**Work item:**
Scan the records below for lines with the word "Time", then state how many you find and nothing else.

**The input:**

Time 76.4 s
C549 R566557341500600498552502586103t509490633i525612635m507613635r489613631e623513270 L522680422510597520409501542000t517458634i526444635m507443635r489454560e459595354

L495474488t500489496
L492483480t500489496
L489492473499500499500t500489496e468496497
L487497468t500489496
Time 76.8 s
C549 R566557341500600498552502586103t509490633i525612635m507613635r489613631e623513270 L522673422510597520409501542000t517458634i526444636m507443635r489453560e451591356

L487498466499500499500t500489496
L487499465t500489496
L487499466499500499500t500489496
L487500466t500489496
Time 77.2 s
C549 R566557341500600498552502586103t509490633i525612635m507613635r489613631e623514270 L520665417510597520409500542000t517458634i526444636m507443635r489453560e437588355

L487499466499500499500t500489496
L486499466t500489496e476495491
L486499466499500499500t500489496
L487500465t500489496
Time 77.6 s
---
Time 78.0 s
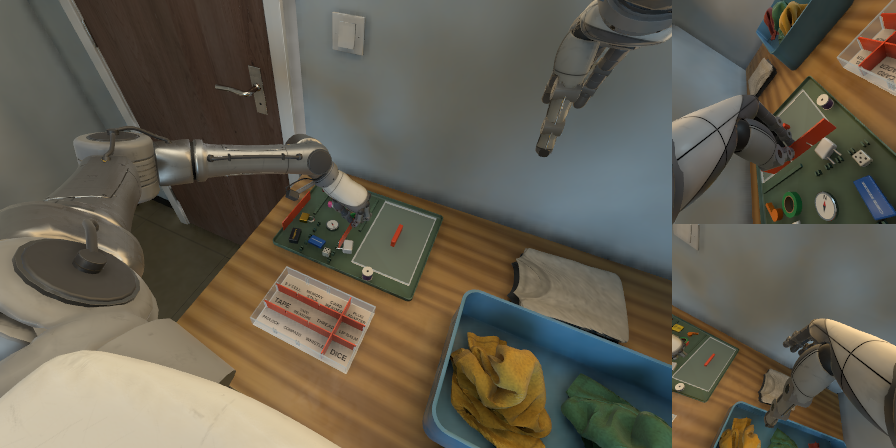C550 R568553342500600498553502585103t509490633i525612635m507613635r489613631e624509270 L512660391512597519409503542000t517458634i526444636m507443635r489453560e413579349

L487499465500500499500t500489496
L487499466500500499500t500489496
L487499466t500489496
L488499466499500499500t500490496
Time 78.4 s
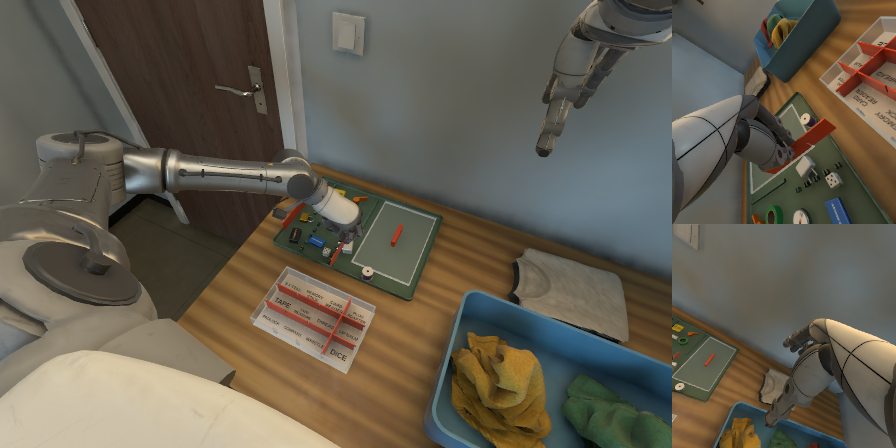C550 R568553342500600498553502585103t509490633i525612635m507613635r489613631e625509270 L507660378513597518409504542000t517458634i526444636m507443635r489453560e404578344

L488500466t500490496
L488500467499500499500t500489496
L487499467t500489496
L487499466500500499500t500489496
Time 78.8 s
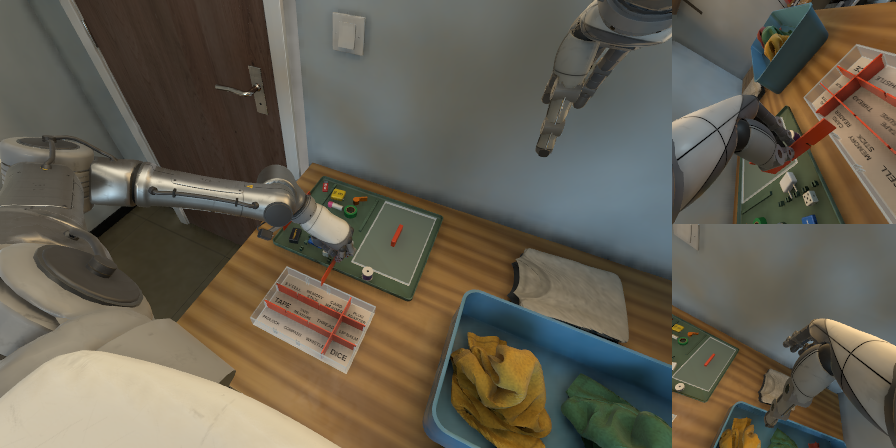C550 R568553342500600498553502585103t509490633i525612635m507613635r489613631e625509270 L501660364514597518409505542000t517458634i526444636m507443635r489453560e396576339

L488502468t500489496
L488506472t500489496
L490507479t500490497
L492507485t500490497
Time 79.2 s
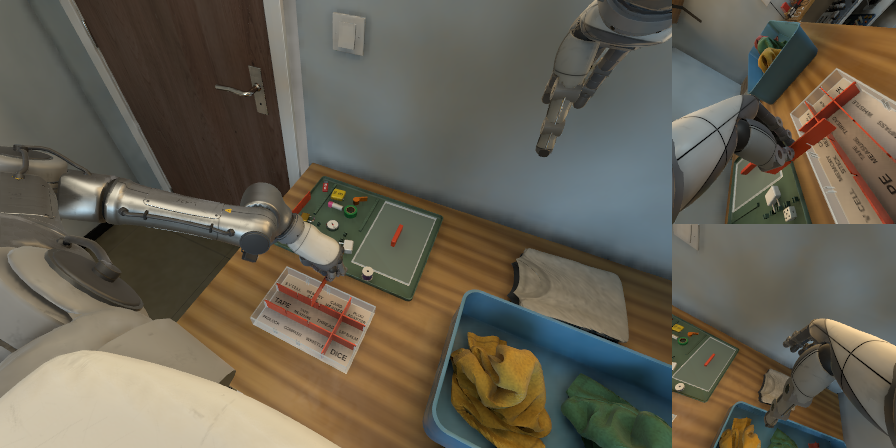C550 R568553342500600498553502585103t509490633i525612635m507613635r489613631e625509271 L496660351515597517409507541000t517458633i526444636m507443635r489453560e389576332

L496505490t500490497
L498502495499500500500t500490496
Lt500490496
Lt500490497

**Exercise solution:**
8